Zakhidov’s annual citations—a yardstick by which the quality of research is often measured—have increased in the past decade from about 200 per year to more than 800 annually. Thirty of his 240 publications have been cited at least 30 times.
“The American Physical Society limits the number of fellows to 0.5 percent of its membership,” said Dr. Myron Salamon, dean of the School of Natural Sciences and Mathematics. “The naming of Professor Anvar Zakhidov as a fellow in the society is a distinct honor.”
Dr. Ray Baughman, director of the NanoTech Institute and also an APS fellow, calls Zakhidov a “giant of physics.”

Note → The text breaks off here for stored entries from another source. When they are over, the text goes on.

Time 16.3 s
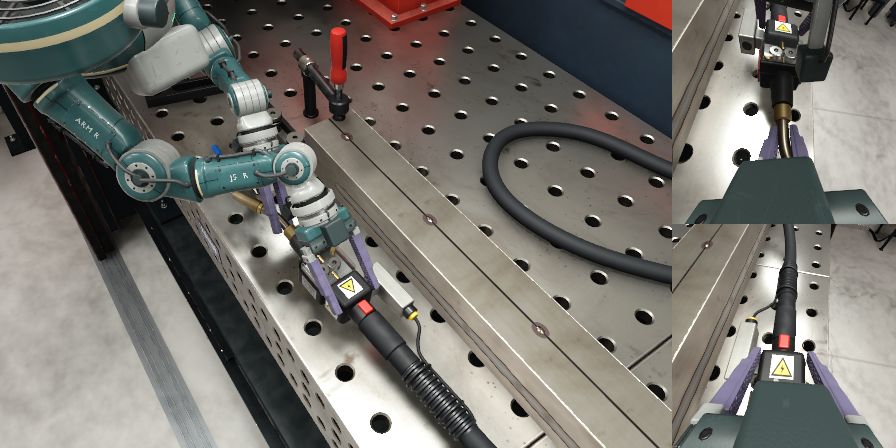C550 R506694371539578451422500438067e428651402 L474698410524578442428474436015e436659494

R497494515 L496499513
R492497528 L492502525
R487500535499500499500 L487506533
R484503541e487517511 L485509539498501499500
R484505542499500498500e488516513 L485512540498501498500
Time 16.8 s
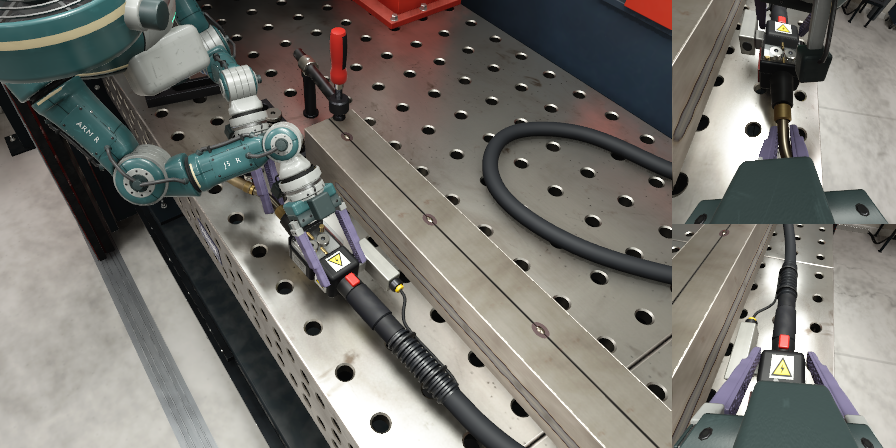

“I, along with his many other friends in the scientific community, am so happy that Anvar has received this great honor,” Baughman said. “He has made a host of seminal breakthroughs in diverse areas of science and technology and has achieved this by being a world-class experimentalist, theorist, leader and teacher.”
Zakhidov graduated magna cum laude from Tashkent Technical University in Uzbekistan in 1975. He obtained his master’s in physics in 1977 and doctorate in physics (optics) from the Institute of Spectroscopy of USSR Academy of Sciences in Moscow in 1981. He spent five years (1990-1995) as visiting professor in Japan, and a year in Bologna, Italy, at the Institute of Molecular Spectroscopy.
From 1996 March until July 2000, Zakhidov was a senior principal scientist working with advanced materials at Honeywell Inc. (formerly AlliedSignal), where he worked closely with Baughman. He joined UT Dallas in 2001 to co-found the NanoTech Institute. He serves as its associate director.